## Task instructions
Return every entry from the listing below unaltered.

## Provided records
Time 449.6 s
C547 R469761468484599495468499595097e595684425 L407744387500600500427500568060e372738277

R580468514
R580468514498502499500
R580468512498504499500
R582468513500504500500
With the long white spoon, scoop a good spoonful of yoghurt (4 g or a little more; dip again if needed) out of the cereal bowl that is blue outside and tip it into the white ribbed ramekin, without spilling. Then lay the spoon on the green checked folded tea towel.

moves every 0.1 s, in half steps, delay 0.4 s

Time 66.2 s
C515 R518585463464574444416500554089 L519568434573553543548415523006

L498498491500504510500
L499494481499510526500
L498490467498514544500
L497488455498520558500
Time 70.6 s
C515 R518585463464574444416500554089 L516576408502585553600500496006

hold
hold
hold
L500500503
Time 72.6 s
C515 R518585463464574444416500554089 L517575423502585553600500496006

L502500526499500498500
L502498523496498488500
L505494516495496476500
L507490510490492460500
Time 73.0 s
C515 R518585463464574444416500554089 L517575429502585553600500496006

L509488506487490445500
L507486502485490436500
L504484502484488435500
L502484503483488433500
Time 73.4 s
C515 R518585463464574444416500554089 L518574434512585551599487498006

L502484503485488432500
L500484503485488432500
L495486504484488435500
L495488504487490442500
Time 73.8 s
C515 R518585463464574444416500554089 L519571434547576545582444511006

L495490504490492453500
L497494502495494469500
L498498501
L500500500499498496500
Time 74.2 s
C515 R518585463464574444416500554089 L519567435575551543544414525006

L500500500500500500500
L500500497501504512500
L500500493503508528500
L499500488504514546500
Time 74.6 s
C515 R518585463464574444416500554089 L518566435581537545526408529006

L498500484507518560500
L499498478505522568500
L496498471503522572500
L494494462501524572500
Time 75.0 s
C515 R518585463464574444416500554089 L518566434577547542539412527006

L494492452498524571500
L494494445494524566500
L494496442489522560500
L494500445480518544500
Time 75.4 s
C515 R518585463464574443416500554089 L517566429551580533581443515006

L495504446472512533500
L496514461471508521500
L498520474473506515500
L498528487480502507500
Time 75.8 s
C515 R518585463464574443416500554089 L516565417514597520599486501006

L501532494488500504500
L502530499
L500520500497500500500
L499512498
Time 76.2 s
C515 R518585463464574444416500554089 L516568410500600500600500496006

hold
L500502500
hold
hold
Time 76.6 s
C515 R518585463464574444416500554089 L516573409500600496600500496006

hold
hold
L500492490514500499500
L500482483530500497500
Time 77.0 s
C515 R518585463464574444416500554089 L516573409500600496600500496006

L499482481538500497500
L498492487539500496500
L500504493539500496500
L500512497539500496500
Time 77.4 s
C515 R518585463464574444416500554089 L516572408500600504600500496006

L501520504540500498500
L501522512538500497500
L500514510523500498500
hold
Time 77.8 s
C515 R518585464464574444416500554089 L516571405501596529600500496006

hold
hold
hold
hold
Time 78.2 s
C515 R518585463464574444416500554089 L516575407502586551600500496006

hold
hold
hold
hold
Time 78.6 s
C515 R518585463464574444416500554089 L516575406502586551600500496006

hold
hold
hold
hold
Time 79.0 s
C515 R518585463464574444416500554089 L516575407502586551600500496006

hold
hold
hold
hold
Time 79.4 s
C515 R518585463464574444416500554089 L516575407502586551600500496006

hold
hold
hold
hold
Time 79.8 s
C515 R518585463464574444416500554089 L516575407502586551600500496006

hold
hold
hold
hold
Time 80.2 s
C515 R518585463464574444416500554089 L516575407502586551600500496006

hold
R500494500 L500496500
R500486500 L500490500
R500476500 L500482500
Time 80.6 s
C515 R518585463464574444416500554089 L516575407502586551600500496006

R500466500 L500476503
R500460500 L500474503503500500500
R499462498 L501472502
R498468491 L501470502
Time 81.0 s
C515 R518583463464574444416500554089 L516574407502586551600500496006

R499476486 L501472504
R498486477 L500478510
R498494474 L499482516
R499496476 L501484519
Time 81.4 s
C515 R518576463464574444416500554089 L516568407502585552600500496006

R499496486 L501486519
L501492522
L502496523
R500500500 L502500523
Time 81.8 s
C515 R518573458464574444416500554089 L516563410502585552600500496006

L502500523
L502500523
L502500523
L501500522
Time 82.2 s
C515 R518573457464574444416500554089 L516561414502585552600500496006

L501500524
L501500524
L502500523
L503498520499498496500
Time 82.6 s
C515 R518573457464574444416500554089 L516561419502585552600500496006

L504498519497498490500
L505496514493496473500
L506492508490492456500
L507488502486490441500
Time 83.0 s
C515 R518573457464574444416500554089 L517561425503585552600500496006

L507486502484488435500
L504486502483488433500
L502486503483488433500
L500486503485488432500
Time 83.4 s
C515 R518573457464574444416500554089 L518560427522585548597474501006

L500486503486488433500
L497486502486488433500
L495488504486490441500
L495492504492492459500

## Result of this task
Time 449.6 s
C547 R469761468484599495468499595097e595684425 L407744387500600500427500568060e372738277

R580468514
R580468514498502499500
R580468512498504499500
R582468513500504500500
With the long white spoon, scoop a good spoonful of yoghurt (4 g or a little more; dip again if needed) out of the cereal bowl that is blue outside and tip it into the white ribbed ramekin, without spilling. Then lay the spoon on the green checked folded tea towel.

moves every 0.1 s, in half steps, delay 0.4 s

Time 66.2 s
C515 R518585463464574444416500554089 L519568434573553543548415523006

L498498491500504510500
L499494481499510526500
L498490467498514544500
L497488455498520558500
Time 70.6 s
C515 R518585463464574444416500554089 L516576408502585553600500496006

hold
hold
hold
L500500503
Time 72.6 s
C515 R518585463464574444416500554089 L517575423502585553600500496006

L502500526499500498500
L502498523496498488500
L505494516495496476500
L507490510490492460500
Time 73.0 s
C515 R518585463464574444416500554089 L517575429502585553600500496006

L509488506487490445500
L507486502485490436500
L504484502484488435500
L502484503483488433500
Time 73.4 s
C515 R518585463464574444416500554089 L518574434512585551599487498006

L502484503485488432500
L500484503485488432500
L495486504484488435500
L495488504487490442500
Time 73.8 s
C515 R518585463464574444416500554089 L519571434547576545582444511006

L495490504490492453500
L497494502495494469500
L498498501
L500500500499498496500
Time 74.2 s
C515 R518585463464574444416500554089 L519567435575551543544414525006

L500500500500500500500
L500500497501504512500
L500500493503508528500
L499500488504514546500
Time 74.6 s
C515 R518585463464574444416500554089 L518566435581537545526408529006

L498500484507518560500
L499498478505522568500
L496498471503522572500
L494494462501524572500
Time 75.0 s
C515 R518585463464574444416500554089 L518566434577547542539412527006

L494492452498524571500
L494494445494524566500
L494496442489522560500
L494500445480518544500
Time 75.4 s
C515 R518585463464574443416500554089 L517566429551580533581443515006

L495504446472512533500
L496514461471508521500
L498520474473506515500
L498528487480502507500
Time 75.8 s
C515 R518585463464574443416500554089 L516565417514597520599486501006

L501532494488500504500
L502530499
L500520500497500500500
L499512498
Time 76.2 s
C515 R518585463464574444416500554089 L516568410500600500600500496006

hold
L500502500
hold
hold
Time 76.6 s
C515 R518585463464574444416500554089 L516573409500600496600500496006

hold
hold
L500492490514500499500
L500482483530500497500
Time 77.0 s
C515 R518585463464574444416500554089 L516573409500600496600500496006

L499482481538500497500
L498492487539500496500
L500504493539500496500
L500512497539500496500
Time 77.4 s
C515 R518585463464574444416500554089 L516572408500600504600500496006

L501520504540500498500
L501522512538500497500
L500514510523500498500
hold
Time 77.8 s
C515 R518585464464574444416500554089 L516571405501596529600500496006

hold
hold
hold
hold
Time 78.2 s
C515 R518585463464574444416500554089 L516575407502586551600500496006

hold
hold
hold
hold
Time 78.6 s
C515 R518585463464574444416500554089 L516575406502586551600500496006

hold
hold
hold
hold
Time 79.0 s
C515 R518585463464574444416500554089 L516575407502586551600500496006

hold
hold
hold
hold
Time 79.4 s
C515 R518585463464574444416500554089 L516575407502586551600500496006

hold
hold
hold
hold
Time 79.8 s
C515 R518585463464574444416500554089 L516575407502586551600500496006

hold
hold
hold
hold
Time 80.2 s
C515 R518585463464574444416500554089 L516575407502586551600500496006

hold
R500494500 L500496500
R500486500 L500490500
R500476500 L500482500
Time 80.6 s
C515 R518585463464574444416500554089 L516575407502586551600500496006

R500466500 L500476503
R500460500 L500474503503500500500
R499462498 L501472502
R498468491 L501470502
Time 81.0 s
C515 R518583463464574444416500554089 L516574407502586551600500496006

R499476486 L501472504
R498486477 L500478510
R498494474 L499482516
R499496476 L501484519
Time 81.4 s
C515 R518576463464574444416500554089 L516568407502585552600500496006

R499496486 L501486519
L501492522
L502496523
R500500500 L502500523
Time 81.8 s
C515 R518573458464574444416500554089 L516563410502585552600500496006

L502500523
L502500523
L502500523
L501500522
Time 82.2 s
C515 R518573457464574444416500554089 L516561414502585552600500496006

L501500524
L501500524
L502500523
L503498520499498496500
Time 82.6 s
C515 R518573457464574444416500554089 L516561419502585552600500496006

L504498519497498490500
L505496514493496473500
L506492508490492456500
L507488502486490441500
Time 83.0 s
C515 R518573457464574444416500554089 L517561425503585552600500496006

L507486502484488435500
L504486502483488433500
L502486503483488433500
L500486503485488432500
Time 83.4 s
C515 R518573457464574444416500554089 L518560427522585548597474501006

L500486503486488433500
L497486502486488433500
L495488504486490441500
L495492504492492459500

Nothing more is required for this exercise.